Много позже эшелоны смерти, в которых перевозили военнопленных, назовут «газовыми камерами без газа». Можно ли придумать более четкую характеристику? Когда конвоиры открыли вагоны прибывшего на станцию Саласпилс эшелона с советскими военнопленными, по всей округе разнесся трупный запах. Половина людей были мертвы; многие были при смерти. Те пленные, которые могли вылезти из вагонов, бросились к воде, но охрана открыла по ним огонь и расстреляла несколько десятков человек.[251] На станцию Мост в ноябре прибыл эшелон из тридцати вагонов; когда их открыли, то не обнаружили ни одного живого человека. «Не менее 1500 мертвых были выгружены из этого эшелона, – рассказывал ставший невольным свидетелем трагедии стрелочник. – Все они были в одном нижнем белье. Трупы пролежали у железнодорожного полотна около недели».[252]
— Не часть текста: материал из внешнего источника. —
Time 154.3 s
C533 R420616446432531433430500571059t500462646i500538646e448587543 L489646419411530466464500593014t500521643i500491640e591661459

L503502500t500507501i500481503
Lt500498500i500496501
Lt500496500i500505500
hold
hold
Другой железнодорожник рассказывал:
В 1941 г., примерно в ноябре – декабре, на станцию Даугавпилс-1 прибыл эшелон в составе 45–50 вагонов с советскими военнопленными. Все вагоны были наглухо закрыты. Эшелон простоял на станции более суток. Немец, проходя вдоль эшелона, постукивал палкой по вагонам. Если из вагона раздавались голоса и шум, немец шел дальше, если из вагона никто не отвечал и была тишина, он открывал дверь. Я лично убедился, что во всем вагоне не осталось ни одного в живых. Немец закрывал вагон и шел дальше. Несколько вагонов из этого эшелона были заполнены замерзшими и умершими от голода.[253]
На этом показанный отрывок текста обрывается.